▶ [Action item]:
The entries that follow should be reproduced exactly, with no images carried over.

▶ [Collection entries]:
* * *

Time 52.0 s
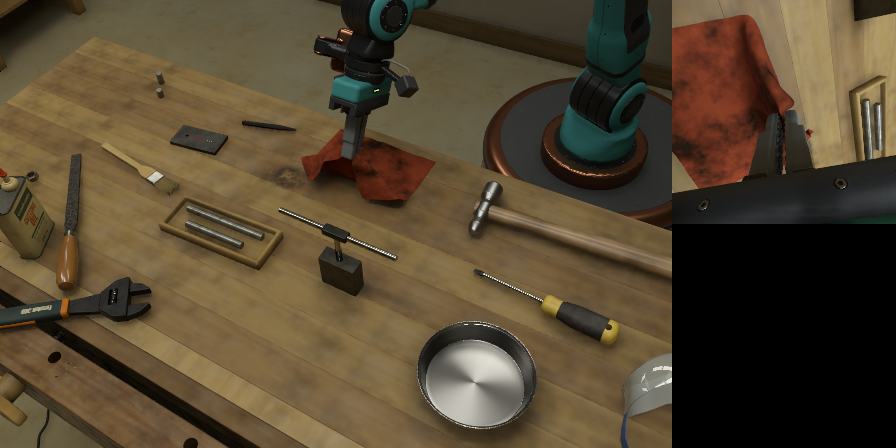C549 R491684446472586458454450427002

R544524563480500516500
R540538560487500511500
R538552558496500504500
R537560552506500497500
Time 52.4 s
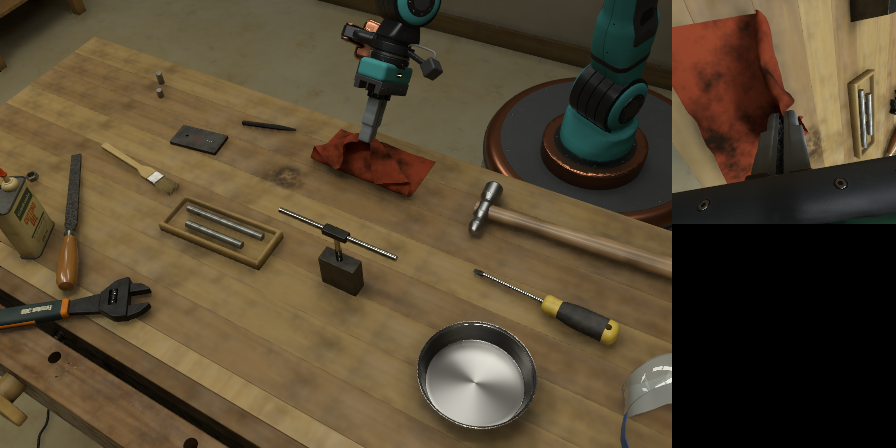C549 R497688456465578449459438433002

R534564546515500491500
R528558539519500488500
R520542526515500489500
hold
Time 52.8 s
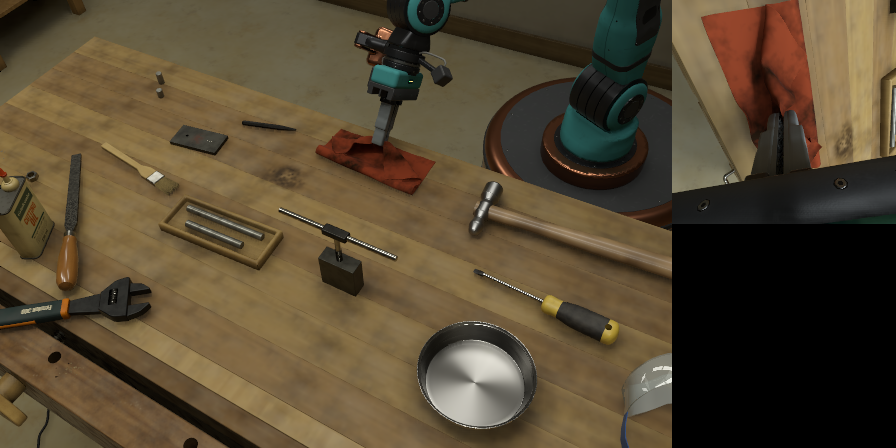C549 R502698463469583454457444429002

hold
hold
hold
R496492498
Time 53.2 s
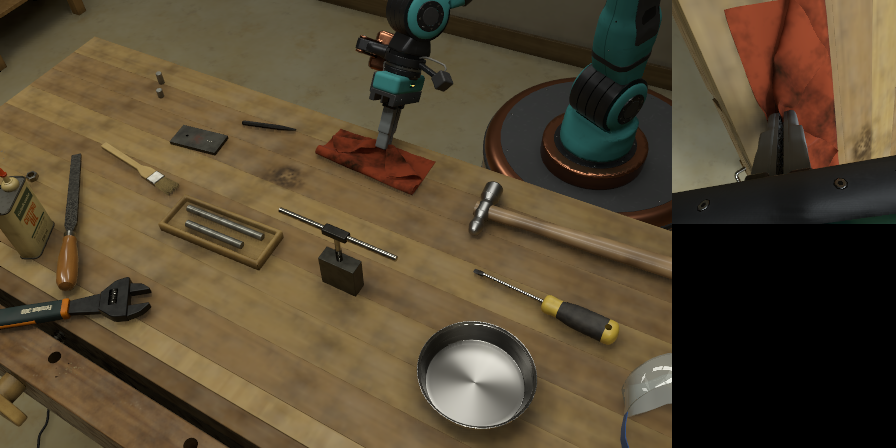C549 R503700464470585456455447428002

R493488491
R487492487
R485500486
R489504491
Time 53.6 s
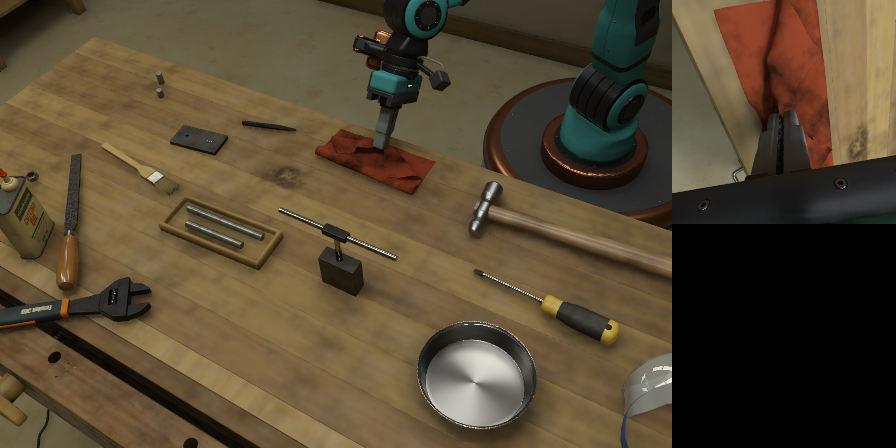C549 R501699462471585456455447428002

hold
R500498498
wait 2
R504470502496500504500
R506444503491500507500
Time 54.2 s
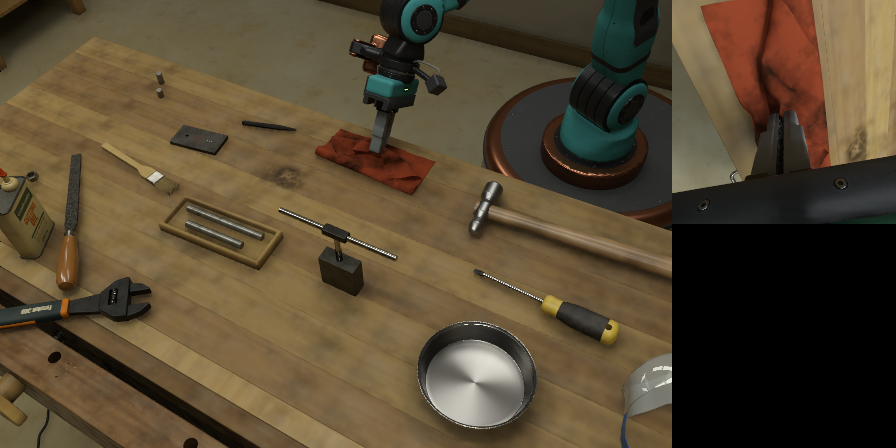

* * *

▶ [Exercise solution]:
Time 52.0 s
C549 R491684446472586458454450427002

R544524563480500516500
R540538560487500511500
R538552558496500504500
R537560552506500497500
Time 52.4 s
C549 R497688456465578449459438433002

R534564546515500491500
R528558539519500488500
R520542526515500489500
hold
Time 52.8 s
C549 R502698463469583454457444429002

hold
hold
hold
R496492498
Time 53.2 s
C549 R503700464470585456455447428002

R493488491
R487492487
R485500486
R489504491
Time 53.6 s
C549 R501699462471585456455447428002

hold
R500498498
wait 2
R504470502496500504500
R506444503491500507500
Time 54.2 s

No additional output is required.